I spent a lot of time the last 30 days dealing with a wide spectrum of emotions where Thomas is concerned. I spent some time arguing at him, not with him of course, asking him what he was thinking knowing I wasn't going to get an answer. I spent time trying to forget who we became as a couple over the last 4 years of his life, how it wasn't what we planned and couldn't have been what God had in mind. Then I just chose to deal with my feelings on it instead. In the end I know he didn't mean to hurt me and I didn't mean to hurt him. We were clueless as to how to see each other through what was happening and so wrapped up in fighting the illness and conditions he had, supporting each other emotionally through the turmoil it was causing fell by the wayside. Still, certain things miraculously smoothed out towards the end and we developed an understanding I can only credit God for us having.
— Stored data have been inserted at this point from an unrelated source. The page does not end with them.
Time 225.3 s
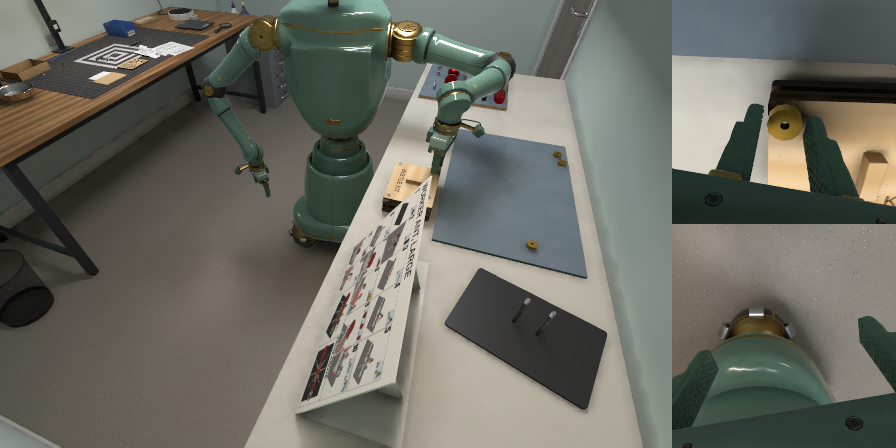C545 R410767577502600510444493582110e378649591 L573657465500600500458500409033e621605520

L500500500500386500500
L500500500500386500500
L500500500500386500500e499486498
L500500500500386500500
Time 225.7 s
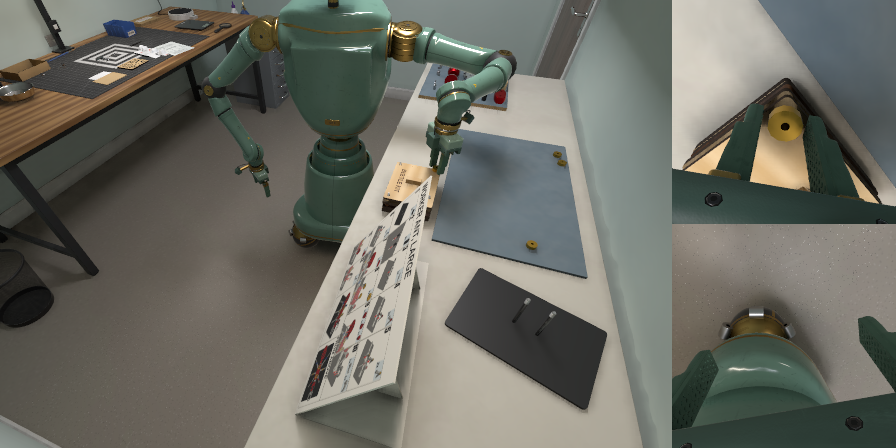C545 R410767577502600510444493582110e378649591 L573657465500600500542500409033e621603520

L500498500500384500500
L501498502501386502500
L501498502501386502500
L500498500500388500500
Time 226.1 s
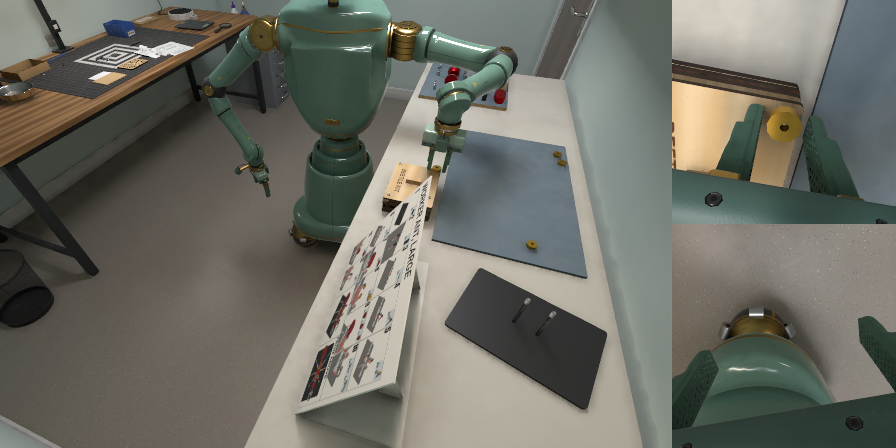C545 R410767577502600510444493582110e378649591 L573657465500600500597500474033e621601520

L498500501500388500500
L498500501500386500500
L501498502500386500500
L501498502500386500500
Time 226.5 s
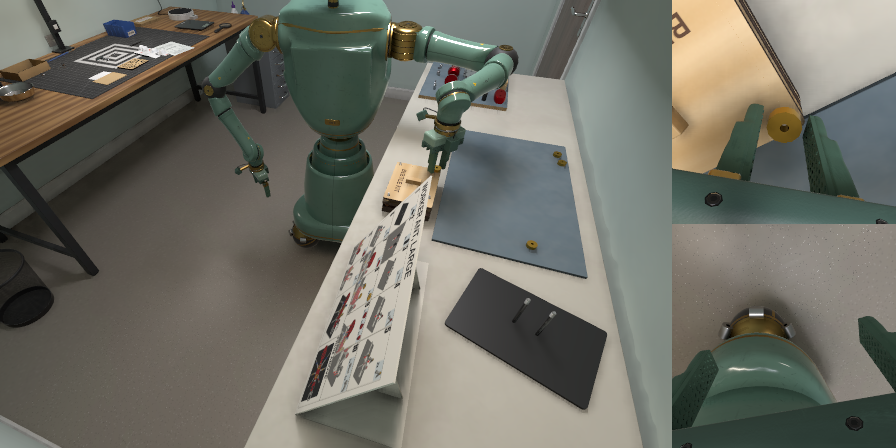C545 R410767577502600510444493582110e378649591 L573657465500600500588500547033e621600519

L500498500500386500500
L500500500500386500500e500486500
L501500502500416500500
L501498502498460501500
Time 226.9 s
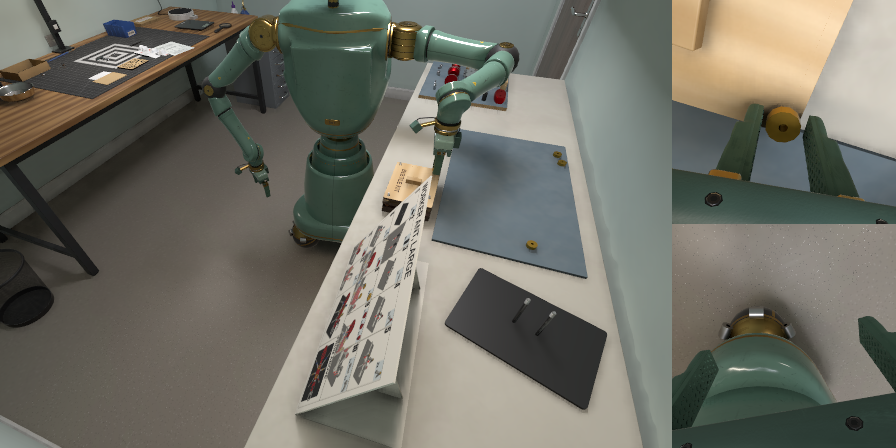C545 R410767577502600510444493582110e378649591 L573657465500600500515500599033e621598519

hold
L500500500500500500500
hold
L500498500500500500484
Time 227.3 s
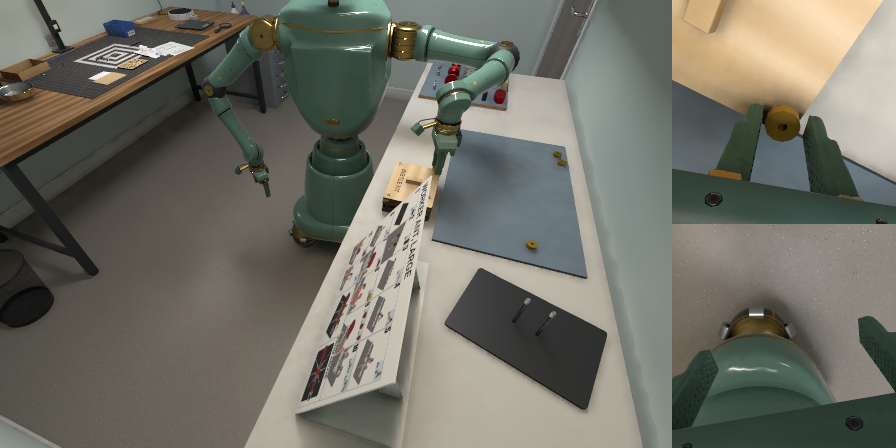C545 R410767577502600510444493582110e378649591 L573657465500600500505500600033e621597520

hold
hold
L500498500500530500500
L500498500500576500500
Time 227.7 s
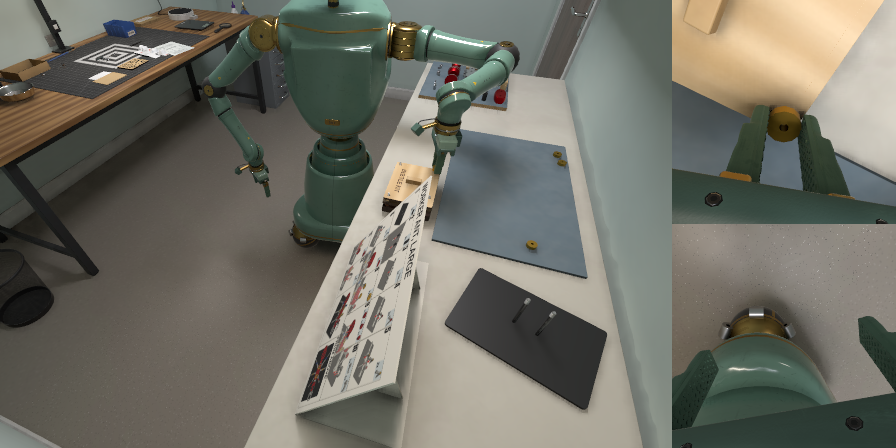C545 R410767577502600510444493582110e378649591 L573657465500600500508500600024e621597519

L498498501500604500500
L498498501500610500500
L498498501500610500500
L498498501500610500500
I also don't know that we took the time to think about a possible end to us. Less then 3 weeks before he was promising me better times. Asking questions during less tense times out from under the constant emergencies gave me some direction as to how to proceed in the event of his passing, but in an effort not to bother him, I didn't seek his input nearly as often as I should have. I didn't want to make bad days worse or make a good day bad. I believe I did the best I knew how and I know he believed he did the best he knew how and that's going to have to be enough. He's gone. And a much as I might scream in my head, "WHY AREN'T YOU HERE TO HELP ME DANGIT!!" That won't change.
I feel blessed to have gotten to this point with a sound mind. The ups and downs and situations that go with chronic illness and widowhood are exhausting. My calm was an asset at times. My husband used to say he married the right woman because all hell could be breaking loose and you would not know it to look at me. He said it gave him comfort. He always required me to "woman up". 13 months ago, I stood in my living room and nursed my son under a blanket tossed over my shoulder while the police interviewed me as the coroner prepared him for transport.
Other times the calm has me misunderstood. It gives people the idea that I don't hurt, that I don't get frightened, that I'm some super woman. I'm not. And that misconception lead to days when events took a turn and people did and said things that added more grief where I didn't need any more. But it also added some sense of accomplishment as to how we've made it this far. My main issue has been exhaustion to the point of tears. Last week I wanted to quit my job it got so bad.
But thankfully common sense prevailed and I pray it will continue to do so. It seems that just at the moment where I think I'll lose it an unexplainable peace comes over me. I've been in survival mode. I've stayed in church and continued to learn, but I'll have to put more effort into spiritual development. I know it. Prayerfully that wholeness plan wil help us continue to grow and become the family we need to be. Well...that and the much needed vacation I have planned for the end of the month for my daughter's spring break.